Master theses

Available Theses

Feature selection and system identification in the human immune system

Starting date: ASAP

Contact: Pouria Tajvar (tajvar@kth.se)

How do different cell types in the human immune system coordinate their responses to different threats? By monitoring the behaviour of these cells through time, we can potentially identify the underlying mechanisms in this reponse that can be essential in prescription of treatments.

Single cell RNA (sc-RNA) sequencing has enabled simultaneous inspection of hundreds of cells by measruing the expression of thousands of genes in each cell. This data is very high-dimensional for standard system identification approaches and collecting samples within small time intervals is costly.

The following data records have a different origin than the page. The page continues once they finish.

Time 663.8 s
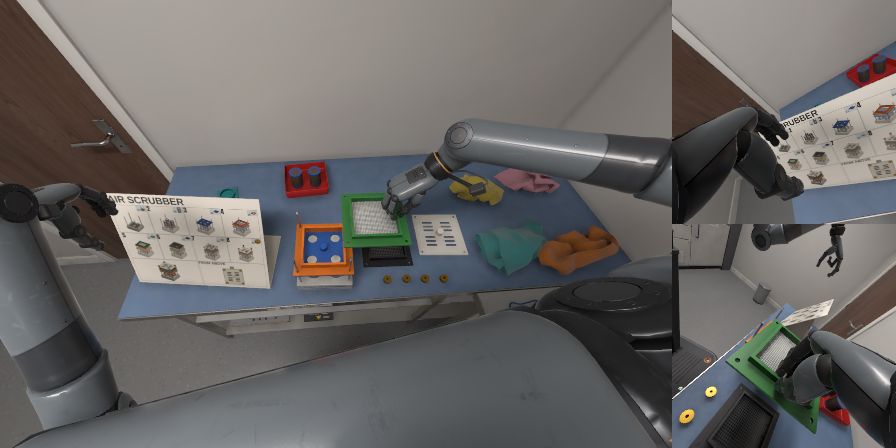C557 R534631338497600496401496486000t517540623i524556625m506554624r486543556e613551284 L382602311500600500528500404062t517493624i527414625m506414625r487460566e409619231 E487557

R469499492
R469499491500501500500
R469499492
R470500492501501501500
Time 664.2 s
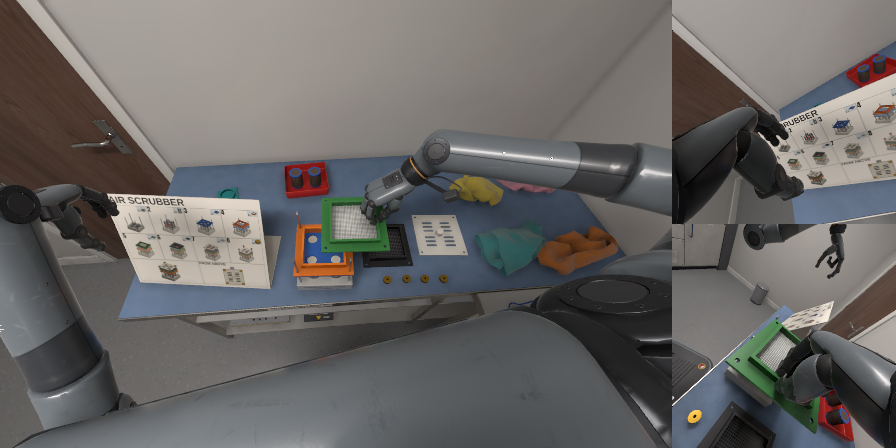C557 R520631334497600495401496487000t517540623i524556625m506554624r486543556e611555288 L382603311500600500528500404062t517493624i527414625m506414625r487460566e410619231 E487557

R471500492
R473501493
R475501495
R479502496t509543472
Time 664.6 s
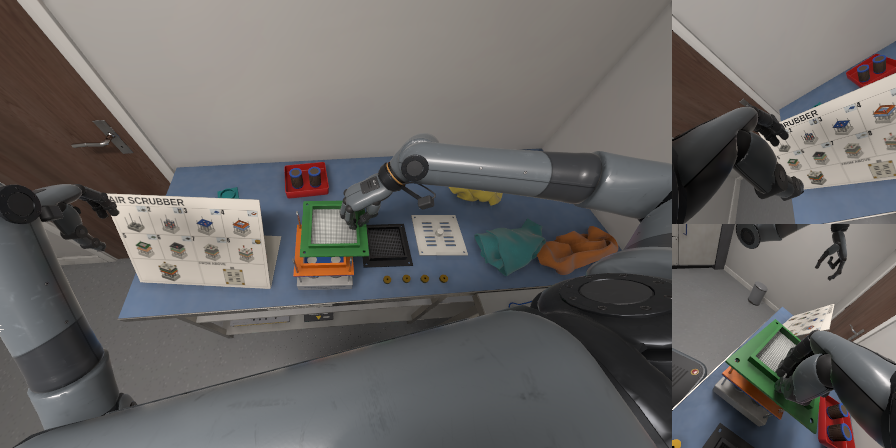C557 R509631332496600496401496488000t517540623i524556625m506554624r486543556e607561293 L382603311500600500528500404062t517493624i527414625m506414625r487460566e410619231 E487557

There is a growing interest in pre-processing approaches to make analysis of sc-RNA data tractable through feature selection [1], manifold learning [2], and differential expression analysis [3]. Throughout this thesis, the student will explore a range of approaches to dimensionality reduction and system identification and analyze their advantages in terms of discovering statistically significant dynamical models of the immune system. The student will work with sc-RNA data on the immune system response to different pathogens.

Thesis goals

• Reviewing feature-selection/dimension-reduction approaches (auto-encoders, sparse PCA, ...).
• Implementing a dimension-reduction and system identification pipeline for sc-RNA data.
• Compare the statistical significance and accuracy of the obtained models with the state-of-the-art methods.
• Analyze the data-collection policies for hypothesis testing.

The interested student is expected to be familiar with linear algebra. Methods are to be implemented using python. Prioir familiarity with pandas, scikit-learn is valuable but not neccessary.

References

[1] Solorio-Fernández, Saúl, J. Ariel Carrasco-Ochoa, and José Fco Martínez-Trinidad. "A review of unsupervised feature selection methods." Artificial Intelligence Review 53.2 (2020): 907-948.

[2] Nguyen, Nam D., Ian K. Blaby, and Daifeng Wang. "ManiNetCluster: a novel manifold learning approach to reveal the functional links between gene networks." BMC genomics 20.12 (2019): 1-14.

[3] Rapaport, Franck, et al. "Comprehensive evaluation of differential gene expression analysis methods for RNA-seq data." Genome biology 14.9 (2013): 1-13.

 

Past Theses

Multi-modal Data-enabled predictive control (DeePC)

Starting date: NA

Contact: Pouria Tajvar (tajvar@kth.se)

Data-enabled predictive control is an optimization based method to control dynamical systems [1]. The central idea is to make the system (i.e. the robot in this project) produce desired behaviours by combining a set of previously recorded behaviours. This method has enjoyed great interest from the system identification and data-driven control community as it enables control of complex systems without an explicit modelling of the dynamics [2].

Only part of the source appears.